Welsh National Youth Opera is part of the WNO MAX education initiative. Once each year, WNYO recruits young singers and instrumentalists (aged from 14 - 25) from auditions held in November. They meet on a project by project basis, to explore and expand their musical and dramatic skills and are taught and coached by experienced professionals. The aim is to present work relevant to young people to the highest standard possible and after learning to have confidence in one another and to focus on ensemble as well as individuality, the group stages a summer show - this year sadly for only three performances.
After the success of last year's production The Tailor's Daughter by Brian Irvine and Greg Cullen, the decision to stage Candide in John Caird's 1999 Royal National Theatre version, presented a bigger challenge. With 16 scenes, over 30 locations, 300 plus characters, 4 boats and a couple of sheep, the fifty - odd strong group certainly had its work cut out as did Nik Ashton and Tim Rhys-Evans along with the rest of the production team - which this year included not only voice coach Miriam Bowen but also nine mentors from the full-time WNO Chorus. The result was a genuine triumph with hardly a note or a stage move out of place, even on the nerve-racking first night.
Apart from the self-evident competence of the cast, it was the astonishing sense of teamwork and complete lack of personal self-centredness that impressed so strongly in this production. The whole company really did pull together as an ensemble and there was no sense whatever from the principals that they were more important than anyone else. It was simply the case that everyone involved, including the musicians in the twelve piece band, worked hard and cooperatively to make their shared big moment succeed, which it did without any doubt.
In this version, the story is narrated by Voltaire himself, who also doubles as Pangloss as the narrative unfolds. Together with Candide, Cunégonde and the Old Lady, he makes up the quartet of 'principal' principals while all the other parts are played by people who also sing in the chorus in scenes where their roles don't feature. The production uses a simple set design of a high stepped wall in front of a backdrop within which a full moon and stars appear as necessary. Three four-sided towers of movable shelving contain props (a model ship, bits of pottery and so on) to suggest the location of each scene. These towers and a number of boxes on wheels, which double as treasure chests, boats and even a grave, together with sections of the stepped wall which open to make doorways, combine to build a brilliantly flexible set that can be moved around as necessary by members of the cast and chorus. It's simple, it's elegant and when helped along by thoughtful lighting and matching eighteenth century costumes, it looks exactly right all the time.

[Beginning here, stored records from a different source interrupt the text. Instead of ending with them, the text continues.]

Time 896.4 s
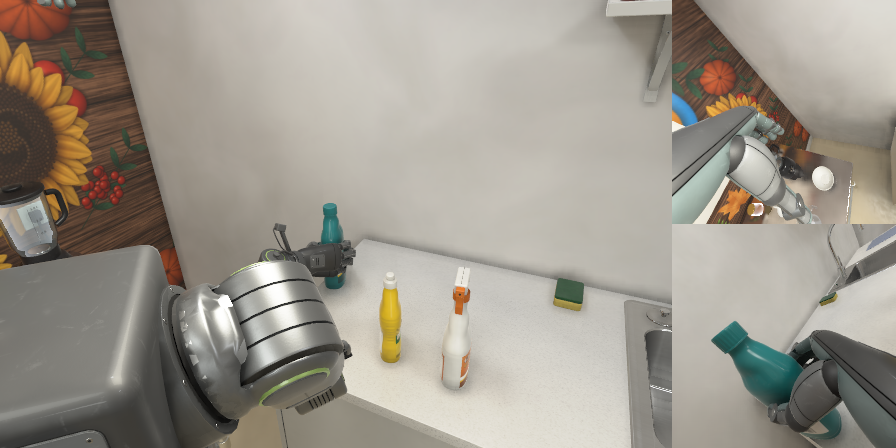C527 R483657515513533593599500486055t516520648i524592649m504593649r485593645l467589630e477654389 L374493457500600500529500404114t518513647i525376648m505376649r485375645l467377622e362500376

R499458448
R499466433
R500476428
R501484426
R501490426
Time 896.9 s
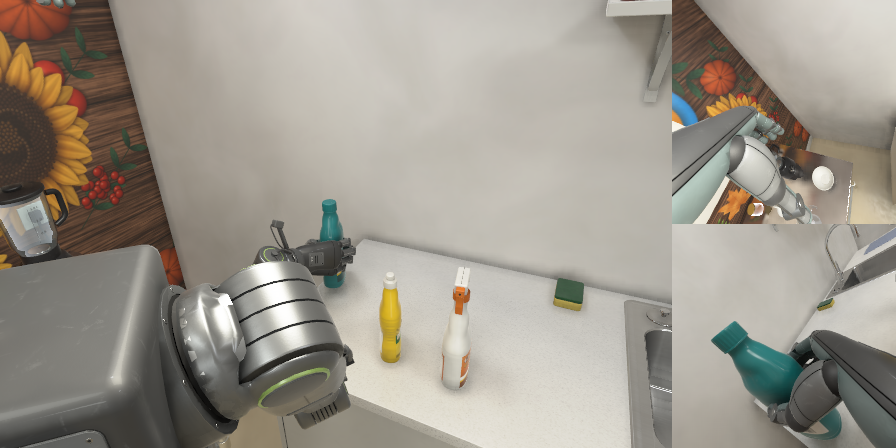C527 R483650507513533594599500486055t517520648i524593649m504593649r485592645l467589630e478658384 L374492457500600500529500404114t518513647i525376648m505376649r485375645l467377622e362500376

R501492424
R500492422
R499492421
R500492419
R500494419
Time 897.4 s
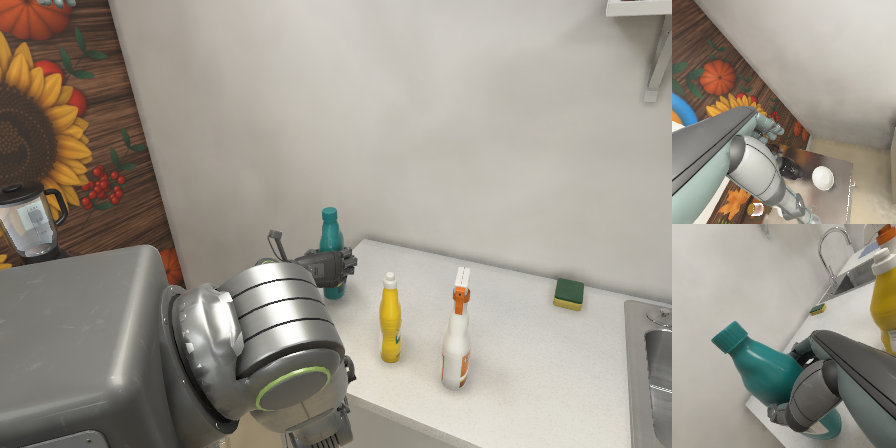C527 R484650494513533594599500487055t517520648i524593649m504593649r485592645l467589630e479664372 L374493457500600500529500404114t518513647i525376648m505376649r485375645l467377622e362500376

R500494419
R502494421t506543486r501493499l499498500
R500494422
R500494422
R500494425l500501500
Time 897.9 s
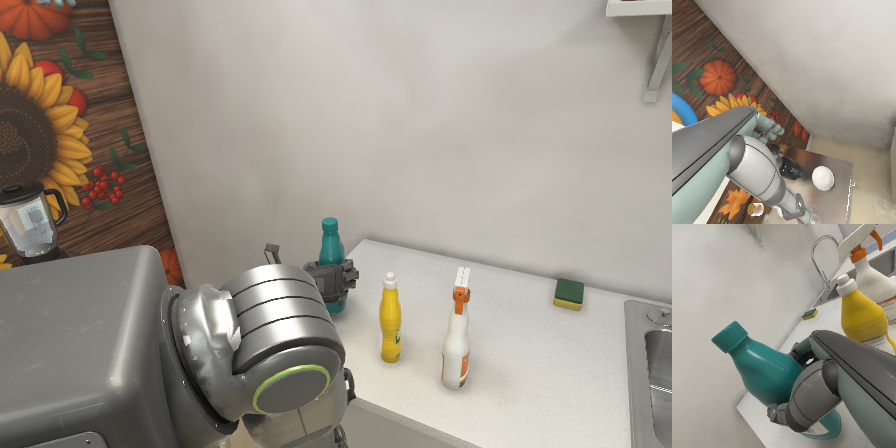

Most importantly though, this is great entertainment, due first of all to Nik Ashton's masterly directing and Tim Rhys-Evans beautifully sensitive conducting. Everyone sings and acts wonderfully and both Bernstein's surprisingly tricky score and the slick lyrics and dialogue come marvelously to life. The music bounces along when it needs to but it's expansive too and never once seems too difficult for relatively inexperienced singers. A great achievement.
So far as the singing goes, it's almost unfair to mention particular cast members without due respect for the others. But having said that, fairness does require noting the contributions from Alan Winner (Voltaire, Pangloss) Wyn Davies (Candide) Elizabeth Garton (Old Lady) and Elisabeth Toye (Cunégonde.) Each of them deserves proper credit for their remarkable talents as singer / actors and also for their extraordinary presence of mind in recovering from a (very) few minuscule first night glitches.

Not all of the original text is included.